DingDocs Crawler

A high-performance batch downloader for DingTalk documents built with TypeScript, Puppeteer, and Crawlee.

Features

⚡ High Performance: Built with Crawlee framework for efficient web scraping and file downloading
📄 Multi-format Support: Currently handles various DingTalk document types:
- Documents
- Spreadsheets
- Mind Maps
- AI Tables
- Uploaded files (PDF, images, etc.)
- Nested folders
🛡️ Stable & Reliable: Stealth mode, retry mechanism, and comprehensive error handling

If you have asdf installed:

# Install bun plugin
asdf plugin add bun

# Install bun (version specified in .tool-versions)
asdf install bun

Visit bun.sh for installation instructions.

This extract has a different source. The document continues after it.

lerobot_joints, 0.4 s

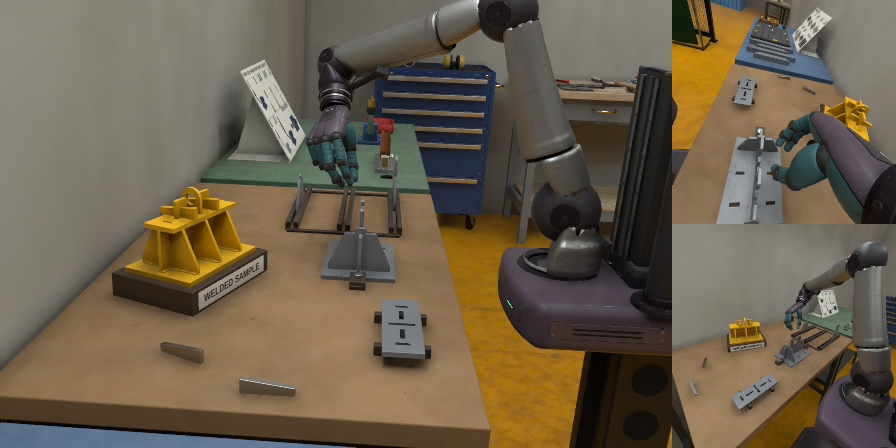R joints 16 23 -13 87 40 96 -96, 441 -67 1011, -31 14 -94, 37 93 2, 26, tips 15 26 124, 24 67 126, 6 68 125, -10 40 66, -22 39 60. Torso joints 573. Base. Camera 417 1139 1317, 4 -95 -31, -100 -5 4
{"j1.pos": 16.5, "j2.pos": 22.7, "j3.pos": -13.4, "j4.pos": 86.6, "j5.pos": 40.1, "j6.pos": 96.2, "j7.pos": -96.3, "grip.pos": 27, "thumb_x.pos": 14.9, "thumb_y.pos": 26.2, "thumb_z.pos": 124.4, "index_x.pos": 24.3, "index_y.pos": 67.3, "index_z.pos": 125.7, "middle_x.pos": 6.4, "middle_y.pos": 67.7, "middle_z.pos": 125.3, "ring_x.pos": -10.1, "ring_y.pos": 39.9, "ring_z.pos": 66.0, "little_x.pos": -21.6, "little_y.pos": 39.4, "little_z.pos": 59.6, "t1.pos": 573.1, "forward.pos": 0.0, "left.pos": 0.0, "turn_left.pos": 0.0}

git clone https://github.com/imyelo/dingdocs-crawler.git
cd dingdocs-crawler

bun install

The crawler uses environment variables for configuration. Create a .env.local file in the project root:

APP_ENTRY_URL=https://your-dingtalk-docs-url-with-folder-page

Example:

Variable	Description	Default	Required
`APP_ENTRY_URL`	Starting URL for crawling, should be a folder page	-	✅
`APP_CRAWLER_TIMEOUT_SECONDS`	Total crawler timeout	4500	❌
`APP_REQUEST_TIMEOUT_SECONDS`	Individual request timeout	1800	❌
`APP_VISIBLE`	Show browser window	true	❌
`APP_MAX_CONCURRENCY`	Maximum concurrent requests	1	❌
`APP_MAX_REQUEST_RETRIES`	Retry attempts for failed requests	10	❌
`APP_PROXY_URLS`	Comma-separated proxy URLs	-	❌
`APP_LOG_PATH`	Log file directory	./output.log	❌
`APP_DOWNLOAD_PATH`	Download directory	./downloads	❌
`APP_LOGTAIL_SOURCE_TOKEN`	Logtail integration token (keep empty if you don't know what it is)	-	❌
`APP_HEALTHY_UUID`	Health check UUID (keep empty if you don't know what it is)	-	❌

Start the crawler:

bun start

Monitor logs in real-time:

bun run log